Not able to get the cublasSgelsbatched function to work

Question

I'm currently trying to get the cublasSgelsbatched (https://docs.nvidia.com/cuda/cublas/index.html) version to work. I started by first making a small test case to see what parameters are needed exactly and how they need to be inputted. However after much trial and error I still can't get it to work, I get a status return of 13, which corresponds to CUBLAS_STATUS_EXECUTION_FAILED which is a very vague error, also I tried some other cublas testcases and they seem to be working fine.
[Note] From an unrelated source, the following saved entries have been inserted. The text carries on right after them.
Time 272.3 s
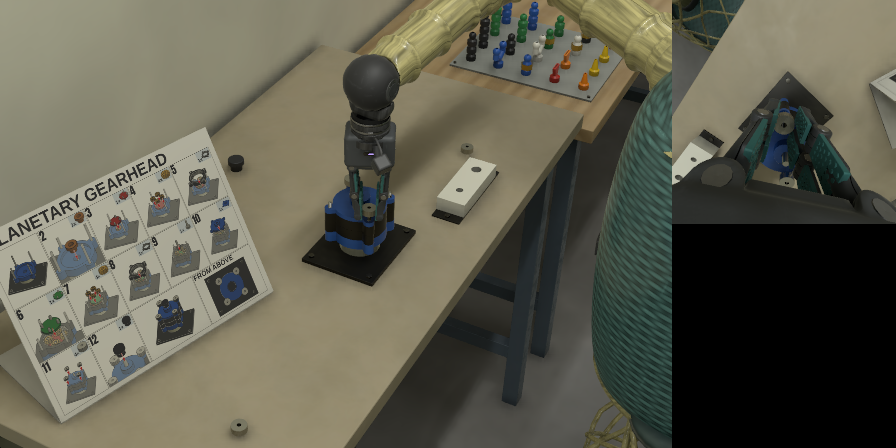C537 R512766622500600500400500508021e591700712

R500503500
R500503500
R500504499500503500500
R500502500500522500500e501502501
I also tested the input matrix in MATlab, which does have a LS solution.

#include "stdafx.h"
#include "device_launch_parameters.h"

#include <iostream>
#include <stdlib.h>
#include <stdio.h>
#include <cuda_runtime.h>
#include "cublas_v2.h"

#include <algorithm>
#include <cmath>
#include <Windows.h>

int main()
{
    //init id, handle and stat
    int id = cudaGetDevice(&id);
    cublasHandle_t m_cuBLAS;
    cublasStatus_t stat;

    // create handle
    stat = cublasCreate(&m_cuBLAS);

    //params
    const int C = 3; 
    const int M = 2;
    long lda = C;
    long ldb = M;

    //init variables
    float *Amat, *Ymat, *Xmat;
    float *gAmat, *gYmat;

    //allocate mem
    Amat = (float*) malloc(M * C * sizeof(float));
    Ymat = (float*) malloc(C *  sizeof(float));
    Xmat = (float*) malloc(M *  sizeof(float));

    srand(100);

    for (int i = 0; i < C * M; i++) {
        Amat[i] = rand() % 10 + 1;
        Amat[i] = (float)Amat[i];
    }

    for (int i = 0; i < C; i++) {
        Ymat[i] =  rand() % 10 + 1;
        Ymat[i] = (float)Ymat[i];
    }

    //allocate mem
    cudaMalloc( &gAmat, M * C * sizeof(float));
    cudaMalloc( &gYmat, C * sizeof(float));

    //copy mem
    cudaMemcpy(gAmat, Amat, M * C * sizeof(float), cudaMemcpyHostToDevice);
    cudaMemcpy(gYmat, Ymat, C * 1 * sizeof(float), cudaMemcpyHostToDevice);

    //init info params
    int info = 0;
    int devInfoArray[1] = { 0 };

    //Synchronize (not necesarry I think, but just to test)
    cudaDeviceSynchronize();
    

    //run cublas
    cublasStatus_t status = cublasSgelsBatched(m_cuBLAS,
        CUBLAS_OP_N,
        C,
        M,
        1,
        &gAmat,
        lda, //or 1
        &gYmat,
        lda,
        &info,
        NULL,
        1);
    
    //Output info
    std::cout << "status = " << status << std::endl;
    std::cout << "info = " << info << std::endl;
    std::cout << "devInfoArray = " << devInfoArray[0] << std::endl;

    cudaMemcpy(Xmat, gYmat, C * 1 * sizeof(float), cudaMemcpyDeviceToHost);

    //Output printed
    std::cout << Xmat[0] << ", " << Xmat[1] << ", " << Xmat[2] << std::endl;

    //free memory
    free(Amat);
    free(Ymat);
    free(Xmat);

    cudaFree(gAmat);
    cudaFree(gYmat);

    //destory handle
    cublasDestroy(m_cuBLAS);

    return 0;
}

I'm on Windows 10 running in MVS using CUDA 9.0

I'd really appreciate some help

https://docs.nvidia.com/cuda/cublas/index.html#cublas-lt-t-gt-gelsBatched -- "Aarray is an array of pointers to matrices stored in column-major format". I don't see any array of pointers to matrices in your code, do you? — talonmies, May 03 '21 at 13:15

Robert Crovella · Answer 1 · 2021-05-04T13:30:04.467

As pointed out in the comments, you are not creating a proper array of pointers on the device. The batched function works with an array of pointers that lives in device memory, for the data parameters, for example:

Aarray device input/output array of pointers to array, with each array of dim. m x n with lda>=max(1,m). Matrices Aarray[i] should not overlap; otherwise, undefined behavior is expected.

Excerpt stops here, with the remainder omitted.